Het voorgaande brengt mee dat – dit is het onderwerp van de grieven 2 en 3 – moet worden beoordeeld of het voorval dat nu voor [appellanten] tot hun behoefte(n) aan rechtsbijstand heeft geleid, al dan niet voldoende verband houdt met een eerder voorval om als één gebeurtenis in de zin van de polisvoorwaarden te kunnen worden aangemerkt. Vertrekpunt voor de beoordeling is dat verzekerd is het risico dat Van Huldenbeek c.s. bij een juridisch probleem moeten voorzien in een eigen behoefte aan rechtsbijstand (art. 4.2 onder 1 van de polisvoorwaarden)
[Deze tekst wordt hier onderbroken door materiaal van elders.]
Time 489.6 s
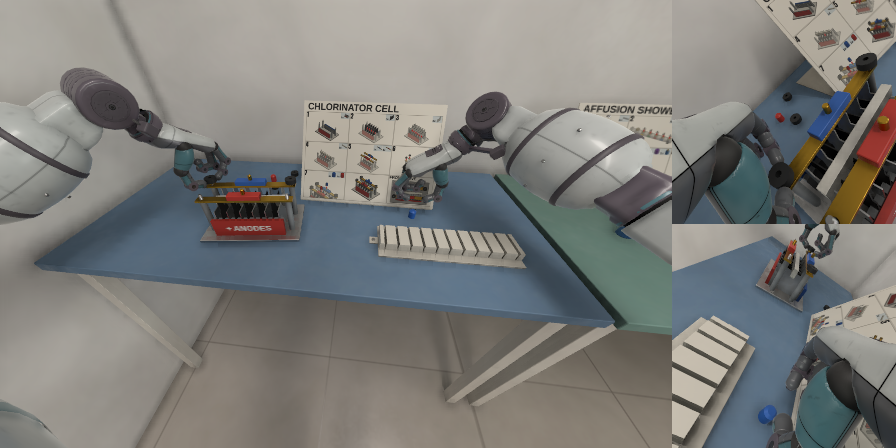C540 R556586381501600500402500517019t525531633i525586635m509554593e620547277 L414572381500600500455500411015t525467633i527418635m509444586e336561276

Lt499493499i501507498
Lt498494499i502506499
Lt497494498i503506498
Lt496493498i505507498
.In dit geval hebben [appellanten] behoefte aan rechtsbijstand in verband met de door Provincie [X] aangekondigde maatregel van ontgraving van het perceel dat zij in erfpacht hebben. Naar het oordeel van het hof gaat het hier om een aanspraak met het oog op een voorval dat in verband staat met het eerdere voorval dat tot een behoefte aan rechtsbijstand heeft geleid, te weten de door Staatbosbeheer getroffen, maar niet effectief gebleken maatregel van inundatie met zout water. In verband met het toenmalige voornemen van Staatsbosbeheer tot inundatie met zout water hebben [appellanten] bij Achmea Rechtsbijstand melding gemaakt van een geschil met Staatsbosbeheer en is hen dekking verleend. De door Staasbosbeheer getroffen maatregel is niet effectief gebleken, zodat thans een andere maatregel moet worden getroffen om de aanwezigheid van watercrassula op [plaats] en op het door [appellanten] in erfpacht gehouden perceel te bestrijden, waarbij onder meer Staatbosbeheer en de Provincie [X] gezamenlijk optreden. Beide voorvallen, in verband waarmee [appellanten] dekking claimen, vloeien aldus voort uit de aanwezigheid van watercrassula en de noodzaak tot bestrijding daarvan. Dat [appellanten] zich verzetten tegen afgraving omdat zij deze ineffectief en schadelijk achten, dat deze maatregel verschilt van de eerder genomen maatregel (inundatie) en ook door een andere partij wordt uitgevoerd, waardoor verschillende procedures op verschillende rechtsgebieden moeten worden gevoerd, doet naar het oordeel van het hof aan deze samenhang niet af, omdat het in beide gevallen gaat om de behoefte aan rechtsbijstand in verband met maatregelen ter bestrijding van de aanwezigheid van watercrassula. Het gaat daarmee om een reeks van met elkaar verband houdende voorvallen die als één gebeurtenis in de zin van de polisvoorwaarden kunnen worden aangemerkt. De zienswijze van [appellanten] dat telkens wanneer een nieuwe behoefte aan rechtsbijstand ontstaat, sprake is van een nieuwe gebeurtenis in de zin van de polisvoorwaarden doet daarbij ook geen recht aan de strekking van het betreffende beding (te weten het beperken van de kosten van dekking ingeval van samenhangende voorvallen). Dit betekent dat Achmea Rechtsbijstand slechts gehouden is om [appellanten] voor hun externe kosten maximaal € 30.000,- te vergoeden, welk dekkingsmaximum reeds is uitgeput.
Slotsom en kosten
3.8.
Op grond van het voorgaande moet worden geconcludeerd dat de grieven falen. Het subsidiaire verweer van Achmea Rechtsbijstand dat voor zover er wel tot dekking dient te worden overgegaan er een kostenmaximum van € 8.000,- geldt, omdat er voor het voeren van de bestuursrechtelijke procedure tegen de Provincie [X] geen verplichte procesvertegenwoordiging bestaat, behoeft geen bespreking.
3.9.
De slotsom is dat het vonnis waarvan beroep zal worden bekrachtigd. [appellanten] zullen als in het ongelijk gestelde partij worden verwezen in de kosten van het geding in hoger beroep.

4.Beslissing

Het hof:
bekrachtigt het vonnis waarvan beroep;
veroordeelt [appellant] in de kosten van het geding in hoger beroep, tot op heden aan de zijde van Achmea Rechtsbijstand begroot op € 741,- aan verschotten en € 4.326,- voor salaris en op € 163,- voor nasalaris, te vermeerderen met € 85,- voor nasalaris en de kosten van het betekeningsexploot ingeval betekening van dit arrest plaatsvindt en te vermeerderen met de wettelijke rente, indien niet binnen veertien dagen na dit arrest dan wel het verschuldigd worden van de nakosten aan de kostenveroordeling is voldaan.
Dit arrest is gewezen door mrs. J.W. Hoekzema, A.L.M. Keirse, M. Kremer en door de rolraadsheer in het openbaar uitgesproken op 30 maart 2021.